Agape-love doesn’t have strings attached. Agape-love doesn’t have pre-requisites.  Agape-love doesn’t have a check-list.  It is without limits.  It doesn’t ask questions – it just is. It just – and utterly – loves. It’s a hard thing to describe and it’s a hard thing to define. It’s one of those things that’s so big, so deep, so wide you can’t quite put your finger on it – you just know it when you feel it or when you see it in action.

So, I wonder if we can think about a time in our lives when we’ve felt the most loved. Maybe it sounded sweet like a love song. Maybe it rhymed like a poem.  And that’s great. But maybe it didn’t. 

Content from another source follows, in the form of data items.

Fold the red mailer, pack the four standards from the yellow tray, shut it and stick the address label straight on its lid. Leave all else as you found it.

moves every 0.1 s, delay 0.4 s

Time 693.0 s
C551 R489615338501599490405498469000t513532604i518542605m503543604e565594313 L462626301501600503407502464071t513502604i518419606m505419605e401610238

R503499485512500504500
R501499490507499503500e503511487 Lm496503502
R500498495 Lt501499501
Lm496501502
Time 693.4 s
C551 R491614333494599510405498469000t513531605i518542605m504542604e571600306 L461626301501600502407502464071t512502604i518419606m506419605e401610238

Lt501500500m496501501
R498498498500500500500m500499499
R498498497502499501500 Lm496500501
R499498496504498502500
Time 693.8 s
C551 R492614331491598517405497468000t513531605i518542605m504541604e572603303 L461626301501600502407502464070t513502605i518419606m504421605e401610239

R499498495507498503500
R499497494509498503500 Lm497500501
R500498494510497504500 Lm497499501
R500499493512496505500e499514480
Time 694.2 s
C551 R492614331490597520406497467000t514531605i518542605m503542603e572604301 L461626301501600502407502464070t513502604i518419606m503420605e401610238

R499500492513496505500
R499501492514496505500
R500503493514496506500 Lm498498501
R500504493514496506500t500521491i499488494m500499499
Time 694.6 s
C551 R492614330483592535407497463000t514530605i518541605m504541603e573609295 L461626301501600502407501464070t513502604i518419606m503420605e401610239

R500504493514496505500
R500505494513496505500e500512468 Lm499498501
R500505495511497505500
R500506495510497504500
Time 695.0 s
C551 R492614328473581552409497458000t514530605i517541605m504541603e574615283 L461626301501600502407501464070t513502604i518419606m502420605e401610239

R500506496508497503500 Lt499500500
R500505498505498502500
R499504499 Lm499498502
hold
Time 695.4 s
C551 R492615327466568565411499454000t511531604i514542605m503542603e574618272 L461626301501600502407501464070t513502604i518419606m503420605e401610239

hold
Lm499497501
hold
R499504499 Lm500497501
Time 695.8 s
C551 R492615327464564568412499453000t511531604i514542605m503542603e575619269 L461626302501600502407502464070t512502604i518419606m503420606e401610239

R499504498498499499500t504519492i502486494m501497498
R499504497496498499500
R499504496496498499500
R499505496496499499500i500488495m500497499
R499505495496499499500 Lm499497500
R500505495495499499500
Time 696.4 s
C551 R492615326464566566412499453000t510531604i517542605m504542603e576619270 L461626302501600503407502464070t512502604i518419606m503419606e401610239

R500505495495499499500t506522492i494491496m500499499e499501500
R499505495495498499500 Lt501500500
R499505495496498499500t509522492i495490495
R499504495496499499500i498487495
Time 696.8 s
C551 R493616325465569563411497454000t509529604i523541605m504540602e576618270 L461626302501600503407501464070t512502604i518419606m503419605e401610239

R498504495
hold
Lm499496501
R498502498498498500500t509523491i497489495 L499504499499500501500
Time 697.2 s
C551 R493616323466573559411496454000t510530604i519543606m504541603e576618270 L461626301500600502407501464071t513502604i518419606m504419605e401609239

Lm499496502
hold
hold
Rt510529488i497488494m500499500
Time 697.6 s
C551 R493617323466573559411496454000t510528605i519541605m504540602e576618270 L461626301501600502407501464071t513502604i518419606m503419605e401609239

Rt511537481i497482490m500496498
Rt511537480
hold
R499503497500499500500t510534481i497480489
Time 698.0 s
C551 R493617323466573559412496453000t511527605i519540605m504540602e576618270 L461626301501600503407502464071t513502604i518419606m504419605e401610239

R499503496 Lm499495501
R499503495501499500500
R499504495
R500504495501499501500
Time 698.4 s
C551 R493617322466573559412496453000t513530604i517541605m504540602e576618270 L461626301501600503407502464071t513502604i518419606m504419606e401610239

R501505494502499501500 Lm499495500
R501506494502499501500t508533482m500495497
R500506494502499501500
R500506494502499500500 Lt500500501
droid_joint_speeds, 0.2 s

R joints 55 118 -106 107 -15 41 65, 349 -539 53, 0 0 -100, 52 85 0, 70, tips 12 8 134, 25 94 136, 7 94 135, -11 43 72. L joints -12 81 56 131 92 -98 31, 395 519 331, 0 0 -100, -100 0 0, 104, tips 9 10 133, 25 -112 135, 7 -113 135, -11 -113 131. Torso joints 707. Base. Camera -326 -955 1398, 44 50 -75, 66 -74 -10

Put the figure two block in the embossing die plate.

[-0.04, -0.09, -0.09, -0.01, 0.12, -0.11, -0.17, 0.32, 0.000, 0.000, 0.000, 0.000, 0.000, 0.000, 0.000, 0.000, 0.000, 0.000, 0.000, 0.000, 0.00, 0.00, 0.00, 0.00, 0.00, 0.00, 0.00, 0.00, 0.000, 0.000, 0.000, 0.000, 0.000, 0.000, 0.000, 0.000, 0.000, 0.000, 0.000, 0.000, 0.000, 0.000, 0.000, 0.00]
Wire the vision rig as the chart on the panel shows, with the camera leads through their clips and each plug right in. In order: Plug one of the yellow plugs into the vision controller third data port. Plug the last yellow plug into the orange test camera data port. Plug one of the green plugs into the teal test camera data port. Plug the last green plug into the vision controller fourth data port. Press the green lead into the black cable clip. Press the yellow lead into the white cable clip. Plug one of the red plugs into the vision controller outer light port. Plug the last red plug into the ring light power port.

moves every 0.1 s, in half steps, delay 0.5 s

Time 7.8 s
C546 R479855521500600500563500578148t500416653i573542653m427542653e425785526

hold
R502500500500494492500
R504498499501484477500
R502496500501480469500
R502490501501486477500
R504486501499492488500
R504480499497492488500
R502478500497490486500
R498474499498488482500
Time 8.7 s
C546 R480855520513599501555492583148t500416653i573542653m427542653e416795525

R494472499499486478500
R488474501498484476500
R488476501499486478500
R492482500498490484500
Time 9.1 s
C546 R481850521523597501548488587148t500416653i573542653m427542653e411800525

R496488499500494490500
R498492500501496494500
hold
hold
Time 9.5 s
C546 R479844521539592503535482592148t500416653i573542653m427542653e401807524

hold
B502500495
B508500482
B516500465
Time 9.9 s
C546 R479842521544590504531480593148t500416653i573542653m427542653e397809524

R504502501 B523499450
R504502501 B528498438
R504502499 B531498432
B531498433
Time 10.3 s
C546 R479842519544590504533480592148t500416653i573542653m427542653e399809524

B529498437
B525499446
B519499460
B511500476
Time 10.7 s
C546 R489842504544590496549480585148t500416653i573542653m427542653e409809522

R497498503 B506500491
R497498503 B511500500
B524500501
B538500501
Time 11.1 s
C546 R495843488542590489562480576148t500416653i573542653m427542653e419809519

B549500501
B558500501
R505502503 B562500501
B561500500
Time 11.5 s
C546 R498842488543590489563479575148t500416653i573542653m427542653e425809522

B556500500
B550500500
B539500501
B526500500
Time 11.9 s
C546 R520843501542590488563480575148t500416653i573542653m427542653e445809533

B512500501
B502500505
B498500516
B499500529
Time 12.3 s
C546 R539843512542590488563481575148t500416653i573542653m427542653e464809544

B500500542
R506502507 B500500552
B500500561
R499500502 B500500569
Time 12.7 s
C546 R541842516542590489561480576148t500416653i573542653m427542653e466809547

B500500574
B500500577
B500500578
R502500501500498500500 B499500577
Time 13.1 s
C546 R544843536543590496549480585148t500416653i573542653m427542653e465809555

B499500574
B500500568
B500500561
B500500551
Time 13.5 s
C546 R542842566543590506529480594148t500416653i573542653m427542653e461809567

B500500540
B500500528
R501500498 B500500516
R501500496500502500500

Maybe it wasn’t pretty, like forgiveness for something that didn’t deserve to be overlooked; or a dream sacrificed so that another dream could come true. Maybe it was tired and worn out – like a night spent in worry or prayer on your behalf.  Maybe it was unsettling to know how far someone else was willing to go or how much someone else was willing to give for your happiness or comfort or peace of mind, when you didn’t deserve it. That’s the abiding kind of agape-love that drove Jesus to the cross.

And think about a time in your life when you had the most love to give. Did it sing like a song or feel like a dream? Did it hurt a little bit? Did it mean giving something up for somebody else? Did it mean sacrificing your own time, your own money, your own patience, or some part of your very self for the sake of another?  That’s the abiding kind of agape-love Jesus is talking about this morning, too.

It’s not always pretty. It doesn’t always end with a kiss or a dance or a warm embrace. And what’s more, we aren’t supposed to be picky about who receives it. This agape-kind-of-love comes for the sake of the world – that’s what that bit from Acts 10 was all about. It is for the outcast and the outsider and that makes this love unsettling and scary and dangerous, too.

The AGAPE of God makes us friends with the Creator and thereby complicit in God’s plan to overcome the world with grace and mercy and peace for all people. It wouldn’t mean as much if it were easy to give. We wouldn’t know its worth if we never shared it with another. It’s not something we can claim as ours alone. It’s more than just a moment or a memory or a cheesy sentimentality.

And the AGAPE of God – the kind of love Jesus chooses for us – and chooses us for – is something we can only abide and dare to offer when we acknowledge that it’s already been poured out for our sake, just the same.